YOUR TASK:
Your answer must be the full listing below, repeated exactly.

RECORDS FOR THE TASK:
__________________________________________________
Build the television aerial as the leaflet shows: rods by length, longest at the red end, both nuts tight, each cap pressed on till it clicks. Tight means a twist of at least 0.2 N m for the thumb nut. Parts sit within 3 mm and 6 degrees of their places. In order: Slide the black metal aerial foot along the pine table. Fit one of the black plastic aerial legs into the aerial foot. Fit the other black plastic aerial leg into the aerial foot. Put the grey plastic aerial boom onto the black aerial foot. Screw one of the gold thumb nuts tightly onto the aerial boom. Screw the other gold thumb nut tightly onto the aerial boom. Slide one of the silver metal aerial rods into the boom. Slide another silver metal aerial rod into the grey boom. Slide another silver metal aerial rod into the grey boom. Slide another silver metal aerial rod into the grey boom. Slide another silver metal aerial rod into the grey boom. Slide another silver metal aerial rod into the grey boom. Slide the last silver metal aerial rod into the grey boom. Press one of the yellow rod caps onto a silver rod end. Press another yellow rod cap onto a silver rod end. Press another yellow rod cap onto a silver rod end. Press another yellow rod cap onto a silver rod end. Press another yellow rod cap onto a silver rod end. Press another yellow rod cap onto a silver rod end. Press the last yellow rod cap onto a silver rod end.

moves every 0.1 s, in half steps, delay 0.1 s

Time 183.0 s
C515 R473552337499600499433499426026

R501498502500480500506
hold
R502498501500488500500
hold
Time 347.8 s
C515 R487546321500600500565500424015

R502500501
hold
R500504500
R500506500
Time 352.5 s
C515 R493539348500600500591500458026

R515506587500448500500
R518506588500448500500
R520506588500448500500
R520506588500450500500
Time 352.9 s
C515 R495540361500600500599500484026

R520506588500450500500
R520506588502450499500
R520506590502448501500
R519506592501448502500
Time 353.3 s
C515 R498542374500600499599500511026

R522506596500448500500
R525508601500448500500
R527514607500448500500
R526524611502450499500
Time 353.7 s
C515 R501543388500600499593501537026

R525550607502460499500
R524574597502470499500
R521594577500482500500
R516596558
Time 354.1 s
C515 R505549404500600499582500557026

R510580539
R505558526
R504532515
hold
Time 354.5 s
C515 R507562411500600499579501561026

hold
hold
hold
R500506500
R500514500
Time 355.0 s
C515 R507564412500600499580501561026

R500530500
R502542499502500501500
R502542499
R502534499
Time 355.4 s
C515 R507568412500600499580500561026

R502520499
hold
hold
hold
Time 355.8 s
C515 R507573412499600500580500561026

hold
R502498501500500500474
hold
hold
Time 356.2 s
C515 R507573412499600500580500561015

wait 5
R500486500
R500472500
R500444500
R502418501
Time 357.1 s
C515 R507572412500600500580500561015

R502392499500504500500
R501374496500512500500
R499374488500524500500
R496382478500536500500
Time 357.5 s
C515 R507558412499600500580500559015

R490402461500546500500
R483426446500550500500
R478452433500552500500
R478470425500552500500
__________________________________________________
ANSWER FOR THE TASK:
Build the television aerial as the leaflet shows: rods by length, longest at the red end, both nuts tight, each cap pressed on till it clicks. Tight means a twist of at least 0.2 N m for the thumb nut. Parts sit within 3 mm and 6 degrees of their places. In order: Slide the black metal aerial foot along the pine table. Fit one of the black plastic aerial legs into the aerial foot. Fit the other black plastic aerial leg into the aerial foot. Put the grey plastic aerial boom onto the black aerial foot. Screw one of the gold thumb nuts tightly onto the aerial boom. Screw the other gold thumb nut tightly onto the aerial boom. Slide one of the silver metal aerial rods into the boom. Slide another silver metal aerial rod into the grey boom. Slide another silver metal aerial rod into the grey boom. Slide another silver metal aerial rod into the grey boom. Slide another silver metal aerial rod into the grey boom. Slide another silver metal aerial rod into the grey boom. Slide the last silver metal aerial rod into the grey boom. Press one of the yellow rod caps onto a silver rod end. Press another yellow rod cap onto a silver rod end. Press another yellow rod cap onto a silver rod end. Press another yellow rod cap onto a silver rod end. Press another yellow rod cap onto a silver rod end. Press another yellow rod cap onto a silver rod end. Press the last yellow rod cap onto a silver rod end.

moves every 0.1 s, in half steps, delay 0.1 s

Time 183.0 s
C515 R473552337499600499433499426026

R501498502500480500506
hold
R502498501500488500500
hold
Time 347.8 s
C515 R487546321500600500565500424015

R502500501
hold
R500504500
R500506500
Time 352.5 s
C515 R493539348500600500591500458026

R515506587500448500500
R518506588500448500500
R520506588500448500500
R520506588500450500500
Time 352.9 s
C515 R495540361500600500599500484026

R520506588500450500500
R520506588502450499500
R520506590502448501500
R519506592501448502500
Time 353.3 s
C515 R498542374500600499599500511026

R522506596500448500500
R525508601500448500500
R527514607500448500500
R526524611502450499500
Time 353.7 s
C515 R501543388500600499593501537026

R525550607502460499500
R524574597502470499500
R521594577500482500500
R516596558
Time 354.1 s
C515 R505549404500600499582500557026

R510580539
R505558526
R504532515
hold
Time 354.5 s
C515 R507562411500600499579501561026

hold
hold
hold
R500506500
R500514500
Time 355.0 s
C515 R507564412500600499580501561026

R500530500
R502542499502500501500
R502542499
R502534499
Time 355.4 s
C515 R507568412500600499580500561026

R502520499
hold
hold
hold
Time 355.8 s
C515 R507573412499600500580500561026

hold
R502498501500500500474
hold
hold
Time 356.2 s
C515 R507573412499600500580500561015

wait 5
R500486500
R500472500
R500444500
R502418501
Time 357.1 s
C515 R507572412500600500580500561015

R502392499500504500500
R501374496500512500500
R499374488500524500500
R496382478500536500500
Time 357.5 s
C515 R507558412499600500580500559015

R490402461500546500500
R483426446500550500500
R478452433500552500500
R478470425500552500500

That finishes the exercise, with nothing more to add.